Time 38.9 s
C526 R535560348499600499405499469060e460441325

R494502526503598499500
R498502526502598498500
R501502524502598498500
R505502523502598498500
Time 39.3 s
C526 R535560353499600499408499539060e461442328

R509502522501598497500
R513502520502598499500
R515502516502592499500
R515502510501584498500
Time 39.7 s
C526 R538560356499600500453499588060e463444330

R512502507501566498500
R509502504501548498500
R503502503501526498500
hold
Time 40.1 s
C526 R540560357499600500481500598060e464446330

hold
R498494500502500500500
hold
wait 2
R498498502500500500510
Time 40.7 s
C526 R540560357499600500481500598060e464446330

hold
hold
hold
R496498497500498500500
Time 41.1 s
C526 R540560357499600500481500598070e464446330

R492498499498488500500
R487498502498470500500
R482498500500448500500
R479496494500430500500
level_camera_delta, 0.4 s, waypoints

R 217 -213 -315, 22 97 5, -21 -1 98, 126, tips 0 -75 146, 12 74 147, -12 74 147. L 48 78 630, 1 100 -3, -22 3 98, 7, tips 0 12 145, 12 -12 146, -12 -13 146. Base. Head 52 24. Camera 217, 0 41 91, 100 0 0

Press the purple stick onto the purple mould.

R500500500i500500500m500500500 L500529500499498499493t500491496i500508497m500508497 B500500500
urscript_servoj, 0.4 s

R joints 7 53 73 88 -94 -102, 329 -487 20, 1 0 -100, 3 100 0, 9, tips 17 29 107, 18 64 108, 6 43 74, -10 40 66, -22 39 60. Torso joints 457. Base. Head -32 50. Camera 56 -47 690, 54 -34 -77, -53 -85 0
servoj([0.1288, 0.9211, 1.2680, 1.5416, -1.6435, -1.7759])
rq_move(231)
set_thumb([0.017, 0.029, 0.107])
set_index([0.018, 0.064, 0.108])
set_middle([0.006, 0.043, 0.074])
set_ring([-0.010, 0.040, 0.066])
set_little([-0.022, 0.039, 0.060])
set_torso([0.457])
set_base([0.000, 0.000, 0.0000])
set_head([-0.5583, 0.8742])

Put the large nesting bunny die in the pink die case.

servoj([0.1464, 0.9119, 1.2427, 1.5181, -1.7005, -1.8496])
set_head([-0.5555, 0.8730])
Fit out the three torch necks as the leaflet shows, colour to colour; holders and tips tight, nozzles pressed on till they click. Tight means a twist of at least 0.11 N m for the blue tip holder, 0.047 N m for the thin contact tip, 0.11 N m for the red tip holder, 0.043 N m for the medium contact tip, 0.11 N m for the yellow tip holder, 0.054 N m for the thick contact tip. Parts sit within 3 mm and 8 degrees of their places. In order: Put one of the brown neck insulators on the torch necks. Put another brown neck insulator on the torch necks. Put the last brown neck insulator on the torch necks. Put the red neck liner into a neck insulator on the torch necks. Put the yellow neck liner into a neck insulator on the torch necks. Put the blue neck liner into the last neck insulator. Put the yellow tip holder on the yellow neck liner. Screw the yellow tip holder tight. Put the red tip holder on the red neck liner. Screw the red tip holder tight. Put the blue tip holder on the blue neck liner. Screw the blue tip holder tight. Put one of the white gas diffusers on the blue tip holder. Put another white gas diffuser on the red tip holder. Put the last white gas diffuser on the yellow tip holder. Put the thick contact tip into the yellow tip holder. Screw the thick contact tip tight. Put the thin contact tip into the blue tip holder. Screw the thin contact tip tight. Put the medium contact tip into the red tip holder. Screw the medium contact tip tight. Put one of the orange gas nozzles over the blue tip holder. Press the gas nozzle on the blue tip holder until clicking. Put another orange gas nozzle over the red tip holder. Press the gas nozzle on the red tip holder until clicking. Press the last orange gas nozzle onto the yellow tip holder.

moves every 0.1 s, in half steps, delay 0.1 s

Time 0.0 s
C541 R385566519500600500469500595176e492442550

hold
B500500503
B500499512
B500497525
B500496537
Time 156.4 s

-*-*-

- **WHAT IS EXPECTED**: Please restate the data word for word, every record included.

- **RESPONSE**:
Time 38.9 s
C526 R535560348499600499405499469060e460441325

R494502526503598499500
R498502526502598498500
R501502524502598498500
R505502523502598498500
Time 39.3 s
C526 R535560353499600499408499539060e461442328

R509502522501598497500
R513502520502598499500
R515502516502592499500
R515502510501584498500
Time 39.7 s
C526 R538560356499600500453499588060e463444330

R512502507501566498500
R509502504501548498500
R503502503501526498500
hold
Time 40.1 s
C526 R540560357499600500481500598060e464446330

hold
R498494500502500500500
hold
wait 2
R498498502500500500510
Time 40.7 s
C526 R540560357499600500481500598060e464446330

hold
hold
hold
R496498497500498500500
Time 41.1 s
C526 R540560357499600500481500598070e464446330

R492498499498488500500
R487498502498470500500
R482498500500448500500
R479496494500430500500
level_camera_delta, 0.4 s, waypoints

R 217 -213 -315, 22 97 5, -21 -1 98, 126, tips 0 -75 146, 12 74 147, -12 74 147. L 48 78 630, 1 100 -3, -22 3 98, 7, tips 0 12 145, 12 -12 146, -12 -13 146. Base. Head 52 24. Camera 217, 0 41 91, 100 0 0

Press the purple stick onto the purple mould.

R500500500i500500500m500500500 L500529500499498499493t500491496i500508497m500508497 B500500500
urscript_servoj, 0.4 s

R joints 7 53 73 88 -94 -102, 329 -487 20, 1 0 -100, 3 100 0, 9, tips 17 29 107, 18 64 108, 6 43 74, -10 40 66, -22 39 60. Torso joints 457. Base. Head -32 50. Camera 56 -47 690, 54 -34 -77, -53 -85 0
servoj([0.1288, 0.9211, 1.2680, 1.5416, -1.6435, -1.7759])
rq_move(231)
set_thumb([0.017, 0.029, 0.107])
set_index([0.018, 0.064, 0.108])
set_middle([0.006, 0.043, 0.074])
set_ring([-0.010, 0.040, 0.066])
set_little([-0.022, 0.039, 0.060])
set_torso([0.457])
set_base([0.000, 0.000, 0.0000])
set_head([-0.5583, 0.8742])

Put the large nesting bunny die in the pink die case.

servoj([0.1464, 0.9119, 1.2427, 1.5181, -1.7005, -1.8496])
set_head([-0.5555, 0.8730])
Fit out the three torch necks as the leaflet shows, colour to colour; holders and tips tight, nozzles pressed on till they click. Tight means a twist of at least 0.11 N m for the blue tip holder, 0.047 N m for the thin contact tip, 0.11 N m for the red tip holder, 0.043 N m for the medium contact tip, 0.11 N m for the yellow tip holder, 0.054 N m for the thick contact tip. Parts sit within 3 mm and 8 degrees of their places. In order: Put one of the brown neck insulators on the torch necks. Put another brown neck insulator on the torch necks. Put the last brown neck insulator on the torch necks. Put the red neck liner into a neck insulator on the torch necks. Put the yellow neck liner into a neck insulator on the torch necks. Put the blue neck liner into the last neck insulator. Put the yellow tip holder on the yellow neck liner. Screw the yellow tip holder tight. Put the red tip holder on the red neck liner. Screw the red tip holder tight. Put the blue tip holder on the blue neck liner. Screw the blue tip holder tight. Put one of the white gas diffusers on the blue tip holder. Put another white gas diffuser on the red tip holder. Put the last white gas diffuser on the yellow tip holder. Put the thick contact tip into the yellow tip holder. Screw the thick contact tip tight. Put the thin contact tip into the blue tip holder. Screw the thin contact tip tight. Put the medium contact tip into the red tip holder. Screw the medium contact tip tight. Put one of the orange gas nozzles over the blue tip holder. Press the gas nozzle on the blue tip holder until clicking. Put another orange gas nozzle over the red tip holder. Press the gas nozzle on the red tip holder until clicking. Press the last orange gas nozzle onto the yellow tip holder.

moves every 0.1 s, in half steps, delay 0.1 s

Time 0.0 s
C541 R385566519500600500469500595176e492442550

hold
B500500503
B500499512
B500497525
B500496537
Time 156.4 s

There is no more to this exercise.